Deceased Organ Transplant

Kidney Transplant

Kidney transplant operation involves taking out a kidney from the body of a person (either living or deceased donor) and transplanting it surgically in the body of another patient whose kidneys have failed. Patient with end stage kidney failure have two choices, either lifelong dialysis or kidney transplantation. Transplantation offers better quality of life, better long term rehabilitation and is more cost effective than lifelong dialysis. VPS Lakeshore has highly specialized nephrologists, urologists and transplant surgeons, who work as a close knit unit and has produced the best outcomes in kidney transplantation.

1.Why it’s done

End stage renal disease (ESRD) is diagnosed by blood tests that show the blood urea and creatinine levels to be elevated above normal, and scans (ultrasound scan, usually) that shows the kidneys are shrunken and replaced by scar tissue.

The residual function in the scarred or irreversibly damaged kidneys can be calculated by a formula easily available on the internet called the GFR calculator ( there are 2 widely used formulas: MDRD and Cockroft-Gault) that takes into account the lab values and age and height of the individuals.

When GFR falls below 20 or the patient is very symptomatic due to deranged renal function, it is time to consider RENAL REPLACEMENT THERAPY. This means dialysis and /or kidney transplant.

2. Risks of

a.Surgery

The actual operation of kidney transplant is not very stressful to the patient. The heart has to do extra work to meet the demands of the new organ and making sure the heart is able to cope with increased workload is a major part of the evaluation before surgery.
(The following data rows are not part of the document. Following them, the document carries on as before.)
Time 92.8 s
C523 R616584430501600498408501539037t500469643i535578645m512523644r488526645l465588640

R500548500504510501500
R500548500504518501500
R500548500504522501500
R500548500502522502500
Dialysis and skillful management by experienced Nephrologists make the operation very safe. Most transplant centers report less than 5% mortality and normal function of the transplanted kidney is achieved in over 90% of patients.

b. Anti-rejection medicine

Anti rejection medicines are required lifelong. The number of medicines and the doses are maximum in the first year and require close monitoring. After this, with modern transplant medicine, the side effects are minimal and patients lead a normal life with minimum increased susceptibility to infections and tumors that require lifelong follow-up with the Nephrologists.

3.How you prepare yourselves for the transplant?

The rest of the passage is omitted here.